Before closing the chapter, a few words must be added respecting certain other modes of describing Evolution. Organic bodies, from the changes of which the idea of Evolution has arisen, and to the changes of which alone it is usually applied, are often said to progress from simplicity to complexity. The transformation of the simple into the complex, and of the homogeneous into the heterogeneous, are used as equivalent phrases; or, if any difference is recognized between them, it is to the advantage of the first, which is held to be the more specific. After what has been said, however, it must be obvious that Evolution cannot be thus adequately formulated. No hint is given of that increased definiteness which we have found to be a concomitant of development. Nor is there anything implying the greater mutual dependence of parts. Nevertheless, the brevity of the expression gives it a value for ordinary purposes; and I shall probably hereafter frequently use it, both in those cases where more precise language is not demanded, and in those cases where it indicates the particular aspect of Evolution referred to. Another description frequently given of Evolution, is, that it is a change from the general to the special. The more or less spherical germ from which every organism, animal and vegetal, proceeds, is comparatively general: alike in the sense that in appearance and chemical nature it is very similar to all other germs; and also in the sense that its form is less markedly distinguished from the average forms of objects at large, than is that of the mature organism—a contrast which equally holds of internal structure. But this progress from the more general to the more special, is rather a derivative than an original characteristic. An increase of speciality being really an increase in the number of attributes—an addition of traits not possessed by bodies that are in other respects similar—is a necessary result of multiplying differentiations. In other words, general and special are subjective or ideal distinctions involved in our conceptions of classes, rather than objective or real distinctions presented in the bodies classified. Nevertheless, this abstract formula is not without its use. It expresses a fact of much significance; and one which we shall have constantly to refer to when dealing with the relations between organic bodies and their surrounding conditions.

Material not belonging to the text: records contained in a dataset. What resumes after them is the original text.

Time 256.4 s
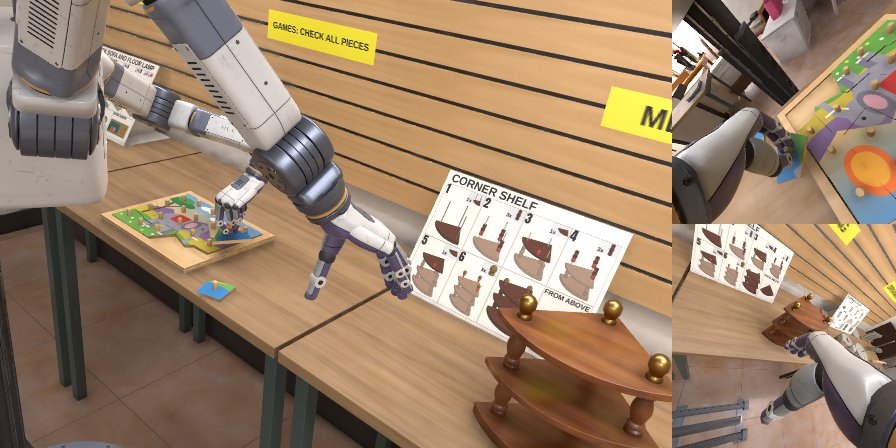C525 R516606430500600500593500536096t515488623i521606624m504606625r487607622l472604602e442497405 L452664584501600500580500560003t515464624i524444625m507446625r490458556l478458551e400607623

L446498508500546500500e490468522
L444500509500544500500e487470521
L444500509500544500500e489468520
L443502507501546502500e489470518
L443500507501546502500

The law of Evolution however, be it expressed in full as above, or in these shorter but less specific phrases, is essentially that which has been exhibited in detail throughout the foregoing pages. So far as we can ascertain, this law is universal. It is illustrated with endless repetition, and in countless ways, wherever the facts are abundant; and where the facts do not suffice for induction, deduction goes far to supply its place. Among all orders of phenomena that lie within the sphere of observation, we see ever going on the process of change above defined; and many significant indications warrant us in believing, that the same process of change went on throughout that remote past which lies beyond the sphere of observation. If we must form any conclusion respecting the general course of things, past, present, and future, the one which the evidence as far as it goes justifies, and the only one for which there is any justification, is, that the change from an indeterminate uniformity to a determinate multiformity which we everywhere see going on, has been going on from the first, and will continue to go on.
Footnote 10:
Carpenter’s Prin. of Comp. Phys., p. 617.